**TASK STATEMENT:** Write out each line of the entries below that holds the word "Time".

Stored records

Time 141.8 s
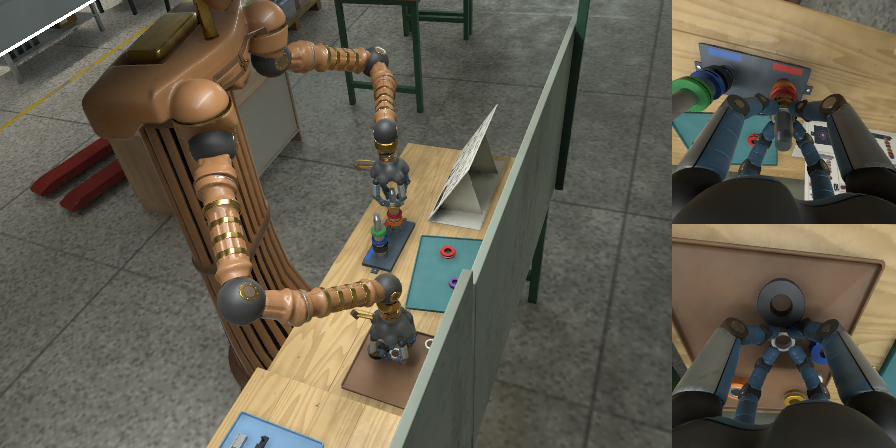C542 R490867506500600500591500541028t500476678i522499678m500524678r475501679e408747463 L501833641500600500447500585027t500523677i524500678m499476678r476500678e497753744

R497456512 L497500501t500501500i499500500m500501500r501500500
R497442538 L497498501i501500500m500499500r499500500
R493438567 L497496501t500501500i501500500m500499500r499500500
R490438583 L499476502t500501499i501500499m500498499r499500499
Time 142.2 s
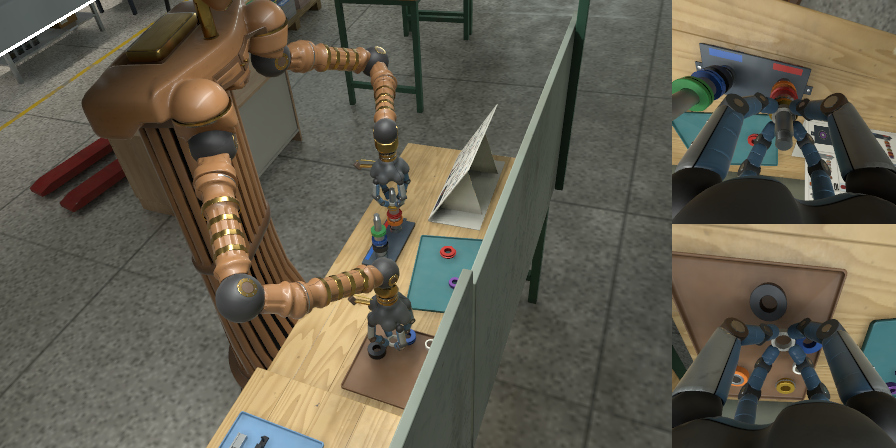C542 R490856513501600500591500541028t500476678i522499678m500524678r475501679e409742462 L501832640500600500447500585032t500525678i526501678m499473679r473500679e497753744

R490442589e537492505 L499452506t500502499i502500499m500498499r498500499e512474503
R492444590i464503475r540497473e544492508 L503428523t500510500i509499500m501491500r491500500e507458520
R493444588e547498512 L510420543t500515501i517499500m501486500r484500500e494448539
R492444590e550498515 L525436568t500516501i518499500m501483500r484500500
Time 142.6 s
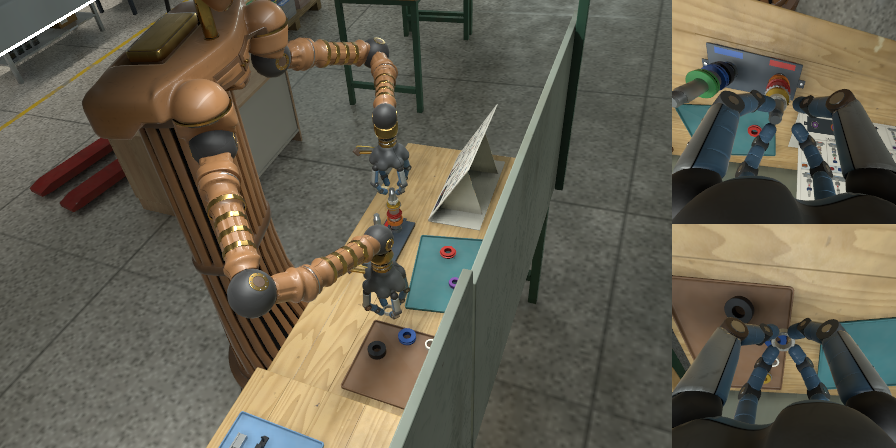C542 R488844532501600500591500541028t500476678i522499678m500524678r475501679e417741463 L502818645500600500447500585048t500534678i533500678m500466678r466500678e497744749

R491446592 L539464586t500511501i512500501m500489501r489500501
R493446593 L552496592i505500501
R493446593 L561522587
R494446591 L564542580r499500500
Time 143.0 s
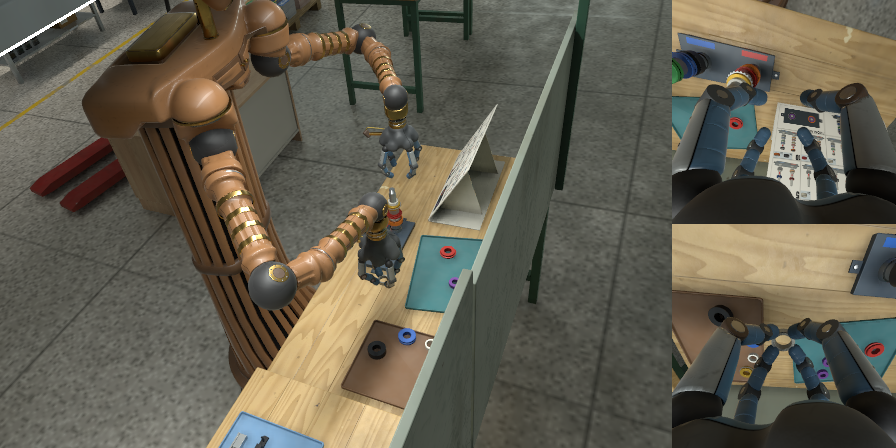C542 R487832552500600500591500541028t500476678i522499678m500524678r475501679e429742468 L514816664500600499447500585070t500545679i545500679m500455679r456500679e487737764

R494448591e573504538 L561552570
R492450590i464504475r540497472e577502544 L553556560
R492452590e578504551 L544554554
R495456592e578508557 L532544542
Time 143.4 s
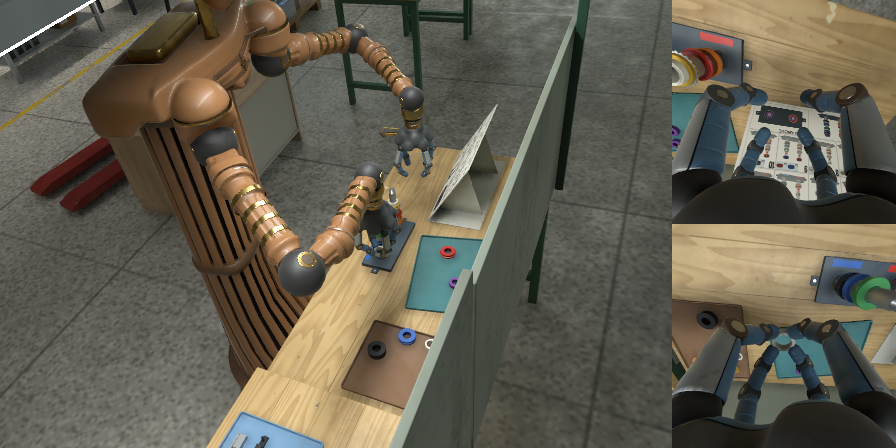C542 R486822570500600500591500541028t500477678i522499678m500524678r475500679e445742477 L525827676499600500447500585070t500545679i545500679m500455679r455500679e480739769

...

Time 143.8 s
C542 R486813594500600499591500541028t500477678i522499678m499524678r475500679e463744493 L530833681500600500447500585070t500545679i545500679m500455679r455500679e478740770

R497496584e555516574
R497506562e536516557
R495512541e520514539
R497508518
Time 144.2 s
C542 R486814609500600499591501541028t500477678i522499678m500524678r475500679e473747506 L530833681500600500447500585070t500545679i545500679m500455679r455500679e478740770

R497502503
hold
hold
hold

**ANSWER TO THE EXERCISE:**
Time 141.8 s
Time 142.2 s
Time 142.6 s
Time 143.0 s
Time 143.4 s
Time 143.8 s
Time 144.2 s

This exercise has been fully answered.